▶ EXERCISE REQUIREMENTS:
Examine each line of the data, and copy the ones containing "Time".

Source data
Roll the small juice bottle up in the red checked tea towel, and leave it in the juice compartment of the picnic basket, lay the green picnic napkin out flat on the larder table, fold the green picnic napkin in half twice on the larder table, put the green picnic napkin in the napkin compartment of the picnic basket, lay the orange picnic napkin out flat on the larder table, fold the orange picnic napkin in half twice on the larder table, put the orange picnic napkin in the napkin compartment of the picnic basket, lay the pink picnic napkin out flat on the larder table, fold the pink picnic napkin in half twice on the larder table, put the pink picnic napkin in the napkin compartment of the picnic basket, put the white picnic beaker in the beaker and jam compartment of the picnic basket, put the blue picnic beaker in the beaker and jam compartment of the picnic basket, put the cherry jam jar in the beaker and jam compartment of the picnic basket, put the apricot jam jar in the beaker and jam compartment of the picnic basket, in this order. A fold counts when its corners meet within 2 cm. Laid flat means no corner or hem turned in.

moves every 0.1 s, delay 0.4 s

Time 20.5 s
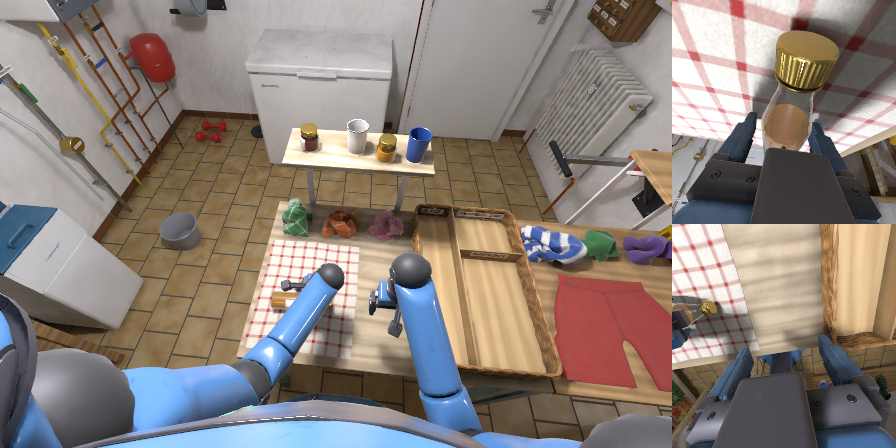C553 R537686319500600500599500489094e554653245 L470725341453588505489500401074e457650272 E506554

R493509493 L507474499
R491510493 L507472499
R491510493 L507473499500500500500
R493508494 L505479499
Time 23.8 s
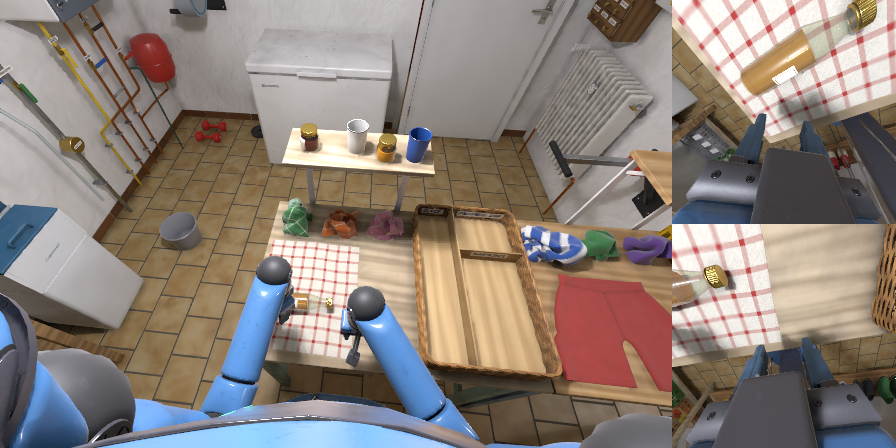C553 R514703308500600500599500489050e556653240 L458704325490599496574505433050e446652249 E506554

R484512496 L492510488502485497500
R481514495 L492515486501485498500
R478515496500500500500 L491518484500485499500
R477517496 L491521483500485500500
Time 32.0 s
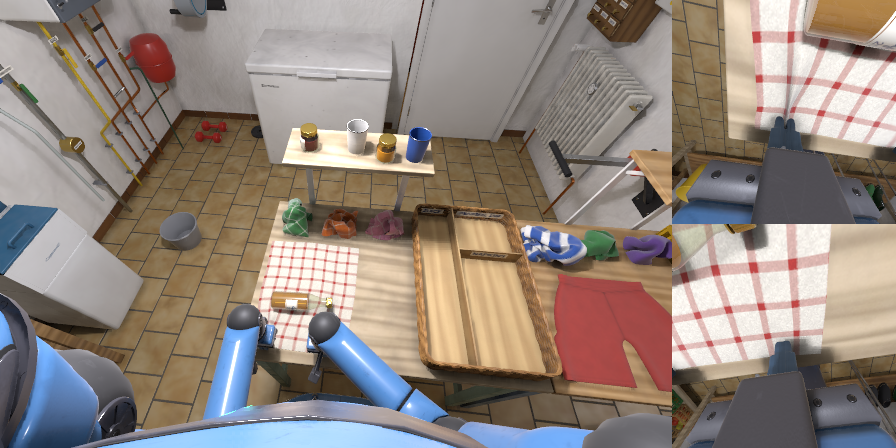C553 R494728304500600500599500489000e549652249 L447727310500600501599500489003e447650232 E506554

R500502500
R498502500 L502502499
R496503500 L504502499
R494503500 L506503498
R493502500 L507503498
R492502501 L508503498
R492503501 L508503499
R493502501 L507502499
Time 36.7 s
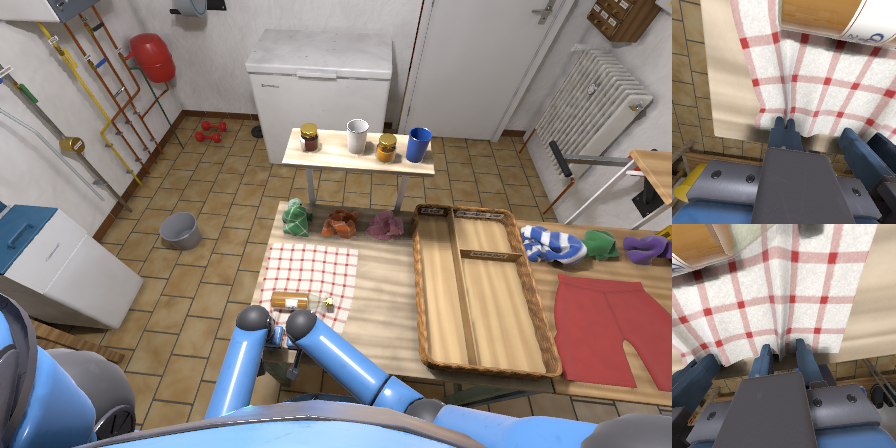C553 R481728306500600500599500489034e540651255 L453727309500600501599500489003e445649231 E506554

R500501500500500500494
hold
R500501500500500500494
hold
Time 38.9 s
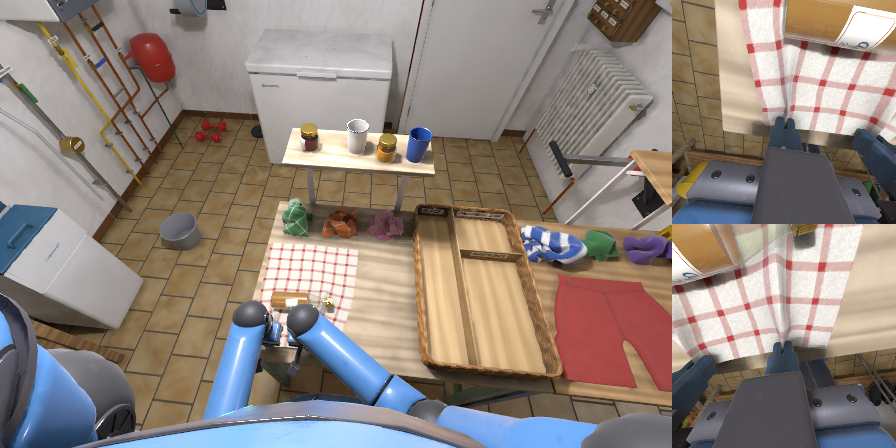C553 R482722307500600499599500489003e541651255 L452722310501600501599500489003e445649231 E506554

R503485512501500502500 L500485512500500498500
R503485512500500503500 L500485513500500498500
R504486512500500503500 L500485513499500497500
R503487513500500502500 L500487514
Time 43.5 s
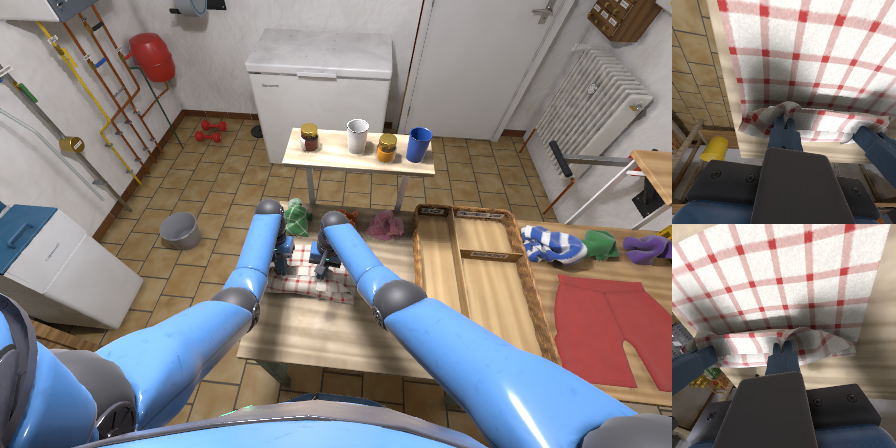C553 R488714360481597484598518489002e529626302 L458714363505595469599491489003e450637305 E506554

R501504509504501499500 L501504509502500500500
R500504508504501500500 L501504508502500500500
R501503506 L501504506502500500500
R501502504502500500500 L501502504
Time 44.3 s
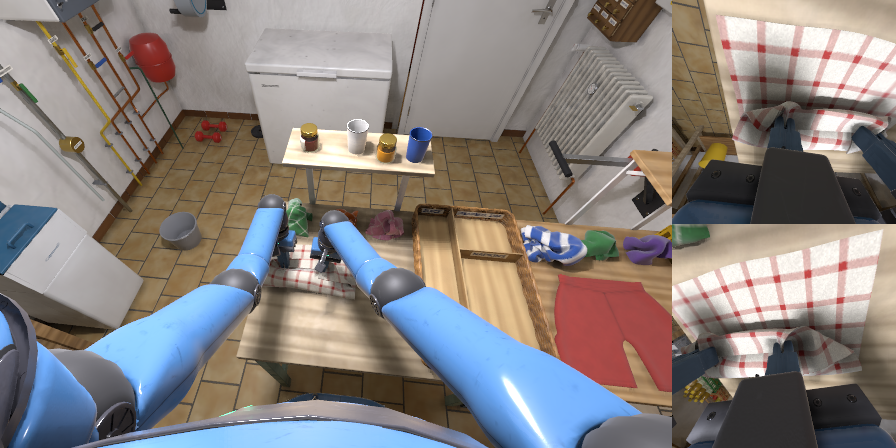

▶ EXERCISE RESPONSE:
Time 20.5 s
Time 23.8 s
Time 32.0 s
Time 36.7 s
Time 38.9 s
Time 43.5 s
Time 44.3 s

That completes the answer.